Il clima della poesia di Harasymowicz, benché fondamentalmente assai omogeneo, nelle sue singole raccolte ha subito certi cambiamenti. All’inizio l’insieme dei motivi del mondo della natura e dell’arte cantati dal poeta, si compongono in un modello idilliaco di paese della felicità, di un’ Arcadia che protegge il poeta dalla molesta prosa della vita. Ciò è soprattutto evidente nella seconda raccolta dal titolo significativo “Ritorno al mite paese”. Nella raccolta successiva – “La torre della malinconia” - il poeta sembra sostituire l’estasi beata con il timore, lo sgomento, le visioni minacciose di sogni agitati. Ma è soltanto una breve parentesi, perché il substrato principale della sua immaginazione è formato non dai miraggi dei sogni, ma dalla veglia, dal mondo della natura e dal mondo umano, dall’area culturale in cui il poeta è profondamente inserito.

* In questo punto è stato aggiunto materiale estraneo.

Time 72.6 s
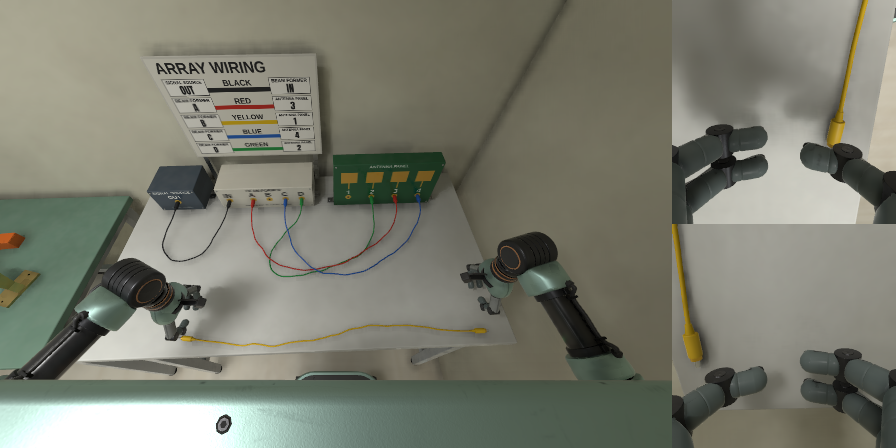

In quest’area – accanto alla natura dei Beskidy e al mondo dell’arte popolare – rientra anche Cracovia, la città in cui Harasymowicz vive e che costituisce uno dei temi più frequenti dei suoi versi.

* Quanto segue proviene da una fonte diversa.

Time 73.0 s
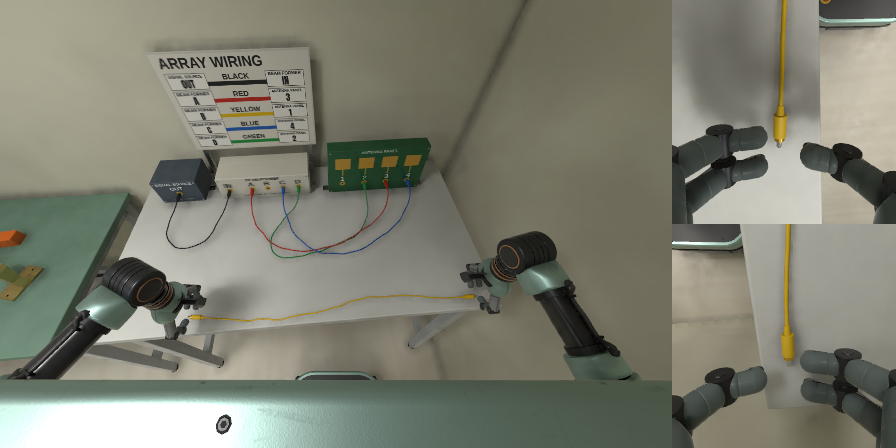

Ha scritto una trentina di raccolte di poesie, talvolta pubblicandone anche più di una all’anno. A questo poeta che ha definito la poesia “la bolletta della luce dell’anima”, una volta un critico chiese: “Dove prende la forza per questo straordinario ritmo lavorativo?” E Harasymowicz rispose: “E’ semplicemente un nostro dovere”. Vengono in mente le parole di Apollinaire: “Il dovere non è una parola vuota, è la base stessa della vita sociale, senza di esso gli uomini diventano amorali. Non bisogna amare il dovere a metà; o tutto o niente, siamo creati per amarlo interamente, ma in libertà e con piacere, con interesse e senza costrizione”.
Dopo un periodo di calorosa approvazione da parte dei critici più illustri (ad esempio Kazimierz Wyka, morto nel 1975, e Jerzy Kwiatkowski) che hanno sottolineato gli alti valori dell’immaginazione poetica di Harasymowicz, la sua creazione a volte è stata accolta freddamente. Gli è stata imputata l’omissione dei più importanti problemi della vita contemporanea, la mancanza di approfondimento intellettuale, il sentimentalismo e l’adescamento dei lettori con i facili effetti dello stile. “Vale comunque la pena di rilevare – scrive il critico Ryszard Matuszewski – che spesso simili addebiti vengono rivolti (specialmente nei circoli specialistici) alla poesia i cui valori consentono di ottenere una vasta popolarità. Essi non vennero risparmiati neanche al poeta K.I. Gałczyński, al quale Harasymowicz viene spesso paragonato”.
Sorprende e suscita rispetto la coerenza del poeta che non abbandona la sua strada, benché si renda conto che su di essa lo aspetta la solitudine, perché non è la strada maestra della contemporaneità. Ma egli ha consapevolmente scelto i poco frequentati sentieri di montagna, volendo lasciarsi alle spalle tutti i conflitti, le lotte, le mode, le illusioni e i timori della nostra epoca. Forse anche da questo deriva la popolarità del poeta, forse proprio per questo le persone stanche della civiltà leggono così volentieri le sue poesie, nelle quali trovano parole e immagini ristoratrici, come una sorgente nel bosco, durante la canicola.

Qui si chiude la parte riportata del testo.